Au Rouge du Poivre, les papilles font la ola dans le chaudron de Sclessin



Printemps 2004, j'ai quinze ans. Avec une bande de copines, on décide de s'encanailler comme seules des filles de bonne famille éduquées dans un collège jésuite peuvent le faire : en allant au Standard. Et en T3, s'il vous plaît. Ouais, gros. 

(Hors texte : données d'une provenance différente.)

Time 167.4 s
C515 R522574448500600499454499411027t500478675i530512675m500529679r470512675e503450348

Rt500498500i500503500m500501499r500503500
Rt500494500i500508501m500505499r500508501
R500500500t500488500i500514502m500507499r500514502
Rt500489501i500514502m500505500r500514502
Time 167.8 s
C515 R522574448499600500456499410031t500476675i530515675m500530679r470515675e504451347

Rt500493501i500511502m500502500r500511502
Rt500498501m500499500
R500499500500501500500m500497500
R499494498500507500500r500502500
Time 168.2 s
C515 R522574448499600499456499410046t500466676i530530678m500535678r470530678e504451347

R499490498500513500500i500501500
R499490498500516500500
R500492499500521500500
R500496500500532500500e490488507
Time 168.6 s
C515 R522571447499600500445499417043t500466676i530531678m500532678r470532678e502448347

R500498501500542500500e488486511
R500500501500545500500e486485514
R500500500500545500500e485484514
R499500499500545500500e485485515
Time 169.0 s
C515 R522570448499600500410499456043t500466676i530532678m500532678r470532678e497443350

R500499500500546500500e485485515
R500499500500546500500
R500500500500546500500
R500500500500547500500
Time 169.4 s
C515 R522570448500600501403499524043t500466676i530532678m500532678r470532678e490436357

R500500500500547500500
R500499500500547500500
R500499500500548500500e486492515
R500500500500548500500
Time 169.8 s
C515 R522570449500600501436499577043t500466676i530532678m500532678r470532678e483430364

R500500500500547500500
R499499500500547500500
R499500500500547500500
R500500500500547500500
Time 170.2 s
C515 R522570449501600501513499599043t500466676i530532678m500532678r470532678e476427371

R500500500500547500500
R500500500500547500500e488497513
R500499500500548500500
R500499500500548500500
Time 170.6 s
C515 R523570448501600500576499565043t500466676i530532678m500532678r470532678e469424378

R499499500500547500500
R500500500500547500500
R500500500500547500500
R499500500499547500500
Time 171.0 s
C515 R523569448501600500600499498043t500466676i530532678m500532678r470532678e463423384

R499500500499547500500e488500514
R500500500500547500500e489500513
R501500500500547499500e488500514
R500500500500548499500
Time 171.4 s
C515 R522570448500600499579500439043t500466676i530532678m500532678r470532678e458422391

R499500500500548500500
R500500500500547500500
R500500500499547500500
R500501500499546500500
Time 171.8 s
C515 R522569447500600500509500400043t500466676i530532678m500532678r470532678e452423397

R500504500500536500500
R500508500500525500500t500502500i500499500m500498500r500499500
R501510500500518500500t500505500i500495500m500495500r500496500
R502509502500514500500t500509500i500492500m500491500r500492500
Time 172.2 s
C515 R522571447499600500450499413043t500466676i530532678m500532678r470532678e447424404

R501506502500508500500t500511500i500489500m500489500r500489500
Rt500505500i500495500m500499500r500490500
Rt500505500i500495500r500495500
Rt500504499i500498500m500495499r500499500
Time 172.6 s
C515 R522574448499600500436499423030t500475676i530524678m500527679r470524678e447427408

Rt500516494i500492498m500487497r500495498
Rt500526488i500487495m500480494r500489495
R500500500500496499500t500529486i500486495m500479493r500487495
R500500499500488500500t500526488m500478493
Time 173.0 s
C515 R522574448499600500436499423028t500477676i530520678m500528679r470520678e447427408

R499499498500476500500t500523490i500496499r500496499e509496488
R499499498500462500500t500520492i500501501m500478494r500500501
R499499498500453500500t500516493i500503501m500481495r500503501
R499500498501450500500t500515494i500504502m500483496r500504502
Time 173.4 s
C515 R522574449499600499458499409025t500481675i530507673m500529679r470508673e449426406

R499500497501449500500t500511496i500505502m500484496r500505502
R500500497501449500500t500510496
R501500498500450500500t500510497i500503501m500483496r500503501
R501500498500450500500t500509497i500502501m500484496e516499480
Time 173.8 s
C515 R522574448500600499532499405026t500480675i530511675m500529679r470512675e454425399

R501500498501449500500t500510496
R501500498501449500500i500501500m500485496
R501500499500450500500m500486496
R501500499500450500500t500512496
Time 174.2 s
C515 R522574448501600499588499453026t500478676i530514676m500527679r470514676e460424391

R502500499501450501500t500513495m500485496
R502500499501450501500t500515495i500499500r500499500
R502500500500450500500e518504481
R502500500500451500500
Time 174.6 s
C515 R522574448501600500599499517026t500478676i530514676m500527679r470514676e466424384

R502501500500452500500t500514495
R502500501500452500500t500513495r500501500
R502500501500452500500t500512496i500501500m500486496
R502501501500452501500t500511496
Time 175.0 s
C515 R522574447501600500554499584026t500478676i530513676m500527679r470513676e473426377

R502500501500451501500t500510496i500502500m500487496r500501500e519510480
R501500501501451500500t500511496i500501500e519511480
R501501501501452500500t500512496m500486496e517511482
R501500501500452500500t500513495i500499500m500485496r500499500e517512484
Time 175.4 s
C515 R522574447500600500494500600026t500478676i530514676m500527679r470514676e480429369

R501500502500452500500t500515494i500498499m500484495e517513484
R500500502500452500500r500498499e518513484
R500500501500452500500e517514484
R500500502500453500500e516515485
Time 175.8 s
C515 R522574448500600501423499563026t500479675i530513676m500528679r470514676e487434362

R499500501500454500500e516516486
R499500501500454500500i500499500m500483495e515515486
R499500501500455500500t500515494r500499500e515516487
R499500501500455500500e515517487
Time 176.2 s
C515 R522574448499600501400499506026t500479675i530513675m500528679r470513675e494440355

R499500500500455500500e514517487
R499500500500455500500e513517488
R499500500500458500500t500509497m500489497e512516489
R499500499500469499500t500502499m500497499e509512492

On nous parle d'émeutes, de baston, on craint que le rouge omniprésent ne soit en réalité celui du sang, et puis en fait, à part quelques bières lancées dans l'air, c'est vachement bon enfant. Bien qu'on ait retourné nos armoires pour des vêtements écarlates, on fait carrément tache, voire même, on en est recouvertes après qu'une bière égarée nous ait atterri sur la tête. Certes, l'ambiance est bouillonnante, mais regarder des gens courir dans tous les sens, au bout d'un moment, c'est plutôt rasant. Allez, on a bien rigolé, mais les matches, pour nous, c'est terminé.

D'ailleurs à l'été 2015, si je tombe amoureuse de Clem ce soir là sous la Passerelle, c'est parce que je le trouve sublime, certes, parce qu'il est marrant et intelligent, mais la cerise sur le gâteau, c'est qu'il m'annonce détester le foot. Fini à vie de faire semblant de m'y intéresser, je suis amoureuse et apaisée.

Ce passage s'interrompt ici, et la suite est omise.